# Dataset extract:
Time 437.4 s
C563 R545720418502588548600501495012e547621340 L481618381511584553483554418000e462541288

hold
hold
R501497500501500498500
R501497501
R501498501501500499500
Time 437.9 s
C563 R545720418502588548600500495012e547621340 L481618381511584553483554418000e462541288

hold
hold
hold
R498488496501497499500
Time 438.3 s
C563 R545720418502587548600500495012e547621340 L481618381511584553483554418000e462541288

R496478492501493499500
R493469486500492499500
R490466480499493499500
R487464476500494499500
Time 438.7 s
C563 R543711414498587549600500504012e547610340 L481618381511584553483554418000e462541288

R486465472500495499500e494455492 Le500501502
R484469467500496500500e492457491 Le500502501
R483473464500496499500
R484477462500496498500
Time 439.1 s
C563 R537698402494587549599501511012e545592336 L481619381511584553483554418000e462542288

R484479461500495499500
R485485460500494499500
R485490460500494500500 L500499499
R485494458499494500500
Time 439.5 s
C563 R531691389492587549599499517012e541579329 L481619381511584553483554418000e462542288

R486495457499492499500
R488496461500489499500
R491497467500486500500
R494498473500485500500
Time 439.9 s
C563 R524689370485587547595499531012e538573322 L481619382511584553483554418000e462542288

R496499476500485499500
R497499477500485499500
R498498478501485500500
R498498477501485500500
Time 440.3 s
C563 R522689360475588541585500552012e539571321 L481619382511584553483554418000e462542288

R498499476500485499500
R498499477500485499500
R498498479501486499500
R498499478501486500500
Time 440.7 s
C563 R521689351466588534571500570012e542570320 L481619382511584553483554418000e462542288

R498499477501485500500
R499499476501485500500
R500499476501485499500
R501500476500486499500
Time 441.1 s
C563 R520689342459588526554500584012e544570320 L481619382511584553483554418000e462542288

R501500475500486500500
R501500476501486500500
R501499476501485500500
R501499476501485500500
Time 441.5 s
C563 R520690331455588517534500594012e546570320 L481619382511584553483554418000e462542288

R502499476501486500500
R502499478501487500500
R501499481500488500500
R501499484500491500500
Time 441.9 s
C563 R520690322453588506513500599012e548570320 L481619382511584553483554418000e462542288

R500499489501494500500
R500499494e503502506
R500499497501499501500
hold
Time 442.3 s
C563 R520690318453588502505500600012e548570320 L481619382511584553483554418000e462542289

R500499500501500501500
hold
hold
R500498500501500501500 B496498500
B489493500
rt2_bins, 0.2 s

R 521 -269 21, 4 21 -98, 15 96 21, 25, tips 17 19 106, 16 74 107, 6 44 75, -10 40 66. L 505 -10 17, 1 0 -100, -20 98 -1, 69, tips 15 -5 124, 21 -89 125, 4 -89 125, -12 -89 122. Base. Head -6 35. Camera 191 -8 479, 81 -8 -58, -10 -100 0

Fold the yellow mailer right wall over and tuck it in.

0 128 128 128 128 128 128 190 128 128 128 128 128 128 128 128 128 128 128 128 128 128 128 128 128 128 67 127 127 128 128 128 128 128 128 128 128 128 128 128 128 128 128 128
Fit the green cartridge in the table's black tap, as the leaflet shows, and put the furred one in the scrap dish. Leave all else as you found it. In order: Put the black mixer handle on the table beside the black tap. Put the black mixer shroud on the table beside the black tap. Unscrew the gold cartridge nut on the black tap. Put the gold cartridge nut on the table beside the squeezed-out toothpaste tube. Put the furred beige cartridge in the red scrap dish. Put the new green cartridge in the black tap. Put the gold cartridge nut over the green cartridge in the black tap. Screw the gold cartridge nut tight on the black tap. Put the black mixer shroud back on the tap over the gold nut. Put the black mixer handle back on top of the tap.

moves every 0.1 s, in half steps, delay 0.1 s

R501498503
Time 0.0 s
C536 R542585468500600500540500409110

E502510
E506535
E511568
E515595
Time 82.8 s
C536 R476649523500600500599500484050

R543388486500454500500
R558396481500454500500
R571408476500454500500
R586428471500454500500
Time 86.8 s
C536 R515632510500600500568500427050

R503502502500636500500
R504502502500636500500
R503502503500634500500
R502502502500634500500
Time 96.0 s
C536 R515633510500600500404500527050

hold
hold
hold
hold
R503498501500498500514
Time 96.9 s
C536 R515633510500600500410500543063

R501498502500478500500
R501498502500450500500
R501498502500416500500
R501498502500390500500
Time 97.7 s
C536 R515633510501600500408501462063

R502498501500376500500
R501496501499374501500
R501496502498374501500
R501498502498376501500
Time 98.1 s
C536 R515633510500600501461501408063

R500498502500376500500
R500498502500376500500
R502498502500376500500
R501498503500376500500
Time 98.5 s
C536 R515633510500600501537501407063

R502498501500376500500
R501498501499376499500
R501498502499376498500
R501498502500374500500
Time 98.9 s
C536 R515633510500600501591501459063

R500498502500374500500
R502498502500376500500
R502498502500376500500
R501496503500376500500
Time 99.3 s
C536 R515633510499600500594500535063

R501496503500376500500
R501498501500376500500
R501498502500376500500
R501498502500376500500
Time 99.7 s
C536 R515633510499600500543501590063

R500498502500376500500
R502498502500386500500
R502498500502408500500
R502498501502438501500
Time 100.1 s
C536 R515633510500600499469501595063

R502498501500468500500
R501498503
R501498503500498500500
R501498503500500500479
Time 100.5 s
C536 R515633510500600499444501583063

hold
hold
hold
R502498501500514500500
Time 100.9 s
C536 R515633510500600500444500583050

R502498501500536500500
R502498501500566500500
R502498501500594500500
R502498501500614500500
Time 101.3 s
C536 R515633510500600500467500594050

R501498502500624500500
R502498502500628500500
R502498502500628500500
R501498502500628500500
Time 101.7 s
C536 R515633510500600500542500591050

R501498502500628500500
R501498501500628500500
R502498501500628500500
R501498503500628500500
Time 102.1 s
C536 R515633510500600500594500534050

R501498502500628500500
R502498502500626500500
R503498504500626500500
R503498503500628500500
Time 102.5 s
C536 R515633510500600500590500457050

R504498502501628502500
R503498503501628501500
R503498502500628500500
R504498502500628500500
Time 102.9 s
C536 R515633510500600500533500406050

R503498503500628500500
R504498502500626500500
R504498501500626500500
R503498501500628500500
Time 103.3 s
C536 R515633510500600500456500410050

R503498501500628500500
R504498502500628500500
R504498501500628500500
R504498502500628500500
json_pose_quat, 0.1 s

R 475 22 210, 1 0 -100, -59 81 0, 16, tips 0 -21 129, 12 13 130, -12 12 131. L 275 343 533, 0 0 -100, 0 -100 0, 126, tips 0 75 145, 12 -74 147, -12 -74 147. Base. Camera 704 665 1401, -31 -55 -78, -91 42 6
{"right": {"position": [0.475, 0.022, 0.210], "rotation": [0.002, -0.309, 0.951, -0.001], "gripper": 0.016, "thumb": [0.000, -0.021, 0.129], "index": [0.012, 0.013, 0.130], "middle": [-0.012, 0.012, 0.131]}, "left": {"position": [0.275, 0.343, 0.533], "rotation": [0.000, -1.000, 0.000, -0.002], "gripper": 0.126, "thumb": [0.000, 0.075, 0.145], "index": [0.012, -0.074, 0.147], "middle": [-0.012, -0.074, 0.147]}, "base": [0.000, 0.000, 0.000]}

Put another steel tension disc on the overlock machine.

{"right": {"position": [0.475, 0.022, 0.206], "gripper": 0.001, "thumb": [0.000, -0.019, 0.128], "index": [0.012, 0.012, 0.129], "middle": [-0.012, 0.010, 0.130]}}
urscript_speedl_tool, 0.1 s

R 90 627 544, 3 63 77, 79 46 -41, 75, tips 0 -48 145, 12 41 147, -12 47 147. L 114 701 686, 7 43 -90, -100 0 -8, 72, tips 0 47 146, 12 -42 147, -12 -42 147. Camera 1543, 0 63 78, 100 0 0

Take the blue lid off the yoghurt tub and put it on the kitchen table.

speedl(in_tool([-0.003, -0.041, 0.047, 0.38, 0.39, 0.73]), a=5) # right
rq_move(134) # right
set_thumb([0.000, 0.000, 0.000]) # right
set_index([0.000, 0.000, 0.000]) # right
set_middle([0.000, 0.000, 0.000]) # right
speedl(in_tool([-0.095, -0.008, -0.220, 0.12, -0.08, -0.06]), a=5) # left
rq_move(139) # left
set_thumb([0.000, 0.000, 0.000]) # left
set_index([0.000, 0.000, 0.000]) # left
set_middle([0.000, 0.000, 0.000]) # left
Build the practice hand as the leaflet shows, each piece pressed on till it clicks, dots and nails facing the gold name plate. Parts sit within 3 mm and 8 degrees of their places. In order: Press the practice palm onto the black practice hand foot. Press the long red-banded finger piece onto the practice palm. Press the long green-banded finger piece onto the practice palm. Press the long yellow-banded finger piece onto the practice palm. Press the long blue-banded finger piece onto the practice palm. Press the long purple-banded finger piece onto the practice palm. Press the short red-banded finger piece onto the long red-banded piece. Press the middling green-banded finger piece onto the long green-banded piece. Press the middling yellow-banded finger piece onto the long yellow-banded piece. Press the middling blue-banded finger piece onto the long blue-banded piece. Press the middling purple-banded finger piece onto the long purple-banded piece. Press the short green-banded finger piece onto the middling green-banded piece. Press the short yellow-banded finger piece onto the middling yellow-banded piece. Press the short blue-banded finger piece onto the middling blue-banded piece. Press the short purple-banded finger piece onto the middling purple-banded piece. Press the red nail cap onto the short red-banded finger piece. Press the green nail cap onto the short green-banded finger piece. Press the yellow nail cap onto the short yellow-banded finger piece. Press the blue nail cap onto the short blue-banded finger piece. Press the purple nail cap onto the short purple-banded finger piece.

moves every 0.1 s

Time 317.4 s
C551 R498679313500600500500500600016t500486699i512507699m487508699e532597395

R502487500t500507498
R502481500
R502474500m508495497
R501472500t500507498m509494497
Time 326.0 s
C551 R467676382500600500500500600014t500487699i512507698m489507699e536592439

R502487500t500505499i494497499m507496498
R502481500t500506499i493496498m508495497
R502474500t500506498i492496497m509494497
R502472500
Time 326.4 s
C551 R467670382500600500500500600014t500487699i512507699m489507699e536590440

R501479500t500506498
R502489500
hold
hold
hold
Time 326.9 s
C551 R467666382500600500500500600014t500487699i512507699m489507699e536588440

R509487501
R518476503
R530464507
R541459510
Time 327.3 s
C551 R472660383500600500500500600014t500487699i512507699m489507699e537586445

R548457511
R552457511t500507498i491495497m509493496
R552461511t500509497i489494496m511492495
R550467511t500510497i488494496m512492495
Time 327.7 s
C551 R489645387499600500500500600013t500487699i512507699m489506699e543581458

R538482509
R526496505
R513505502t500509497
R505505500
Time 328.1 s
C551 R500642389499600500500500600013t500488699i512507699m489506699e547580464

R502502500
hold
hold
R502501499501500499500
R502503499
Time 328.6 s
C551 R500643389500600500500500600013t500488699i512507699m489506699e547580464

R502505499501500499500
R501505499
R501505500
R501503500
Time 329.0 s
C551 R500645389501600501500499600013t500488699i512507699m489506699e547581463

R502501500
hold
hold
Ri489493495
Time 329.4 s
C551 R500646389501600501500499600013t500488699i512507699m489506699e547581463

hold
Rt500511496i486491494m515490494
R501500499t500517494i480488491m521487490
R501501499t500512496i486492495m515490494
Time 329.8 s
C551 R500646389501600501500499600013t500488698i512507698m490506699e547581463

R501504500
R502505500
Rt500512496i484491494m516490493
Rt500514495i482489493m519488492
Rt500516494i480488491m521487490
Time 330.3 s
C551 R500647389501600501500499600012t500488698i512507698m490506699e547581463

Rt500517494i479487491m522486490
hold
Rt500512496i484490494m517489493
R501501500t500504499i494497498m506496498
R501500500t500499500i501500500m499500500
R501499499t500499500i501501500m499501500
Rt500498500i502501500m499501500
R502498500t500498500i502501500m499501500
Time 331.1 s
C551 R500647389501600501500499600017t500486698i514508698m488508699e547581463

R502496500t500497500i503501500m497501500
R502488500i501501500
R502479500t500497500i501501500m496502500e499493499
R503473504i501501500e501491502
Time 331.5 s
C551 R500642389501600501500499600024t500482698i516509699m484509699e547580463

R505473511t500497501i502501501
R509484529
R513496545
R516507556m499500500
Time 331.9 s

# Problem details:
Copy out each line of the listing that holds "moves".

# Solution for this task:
moves every 0.1 s, in half steps, delay 0.1 s
moves every 0.1 s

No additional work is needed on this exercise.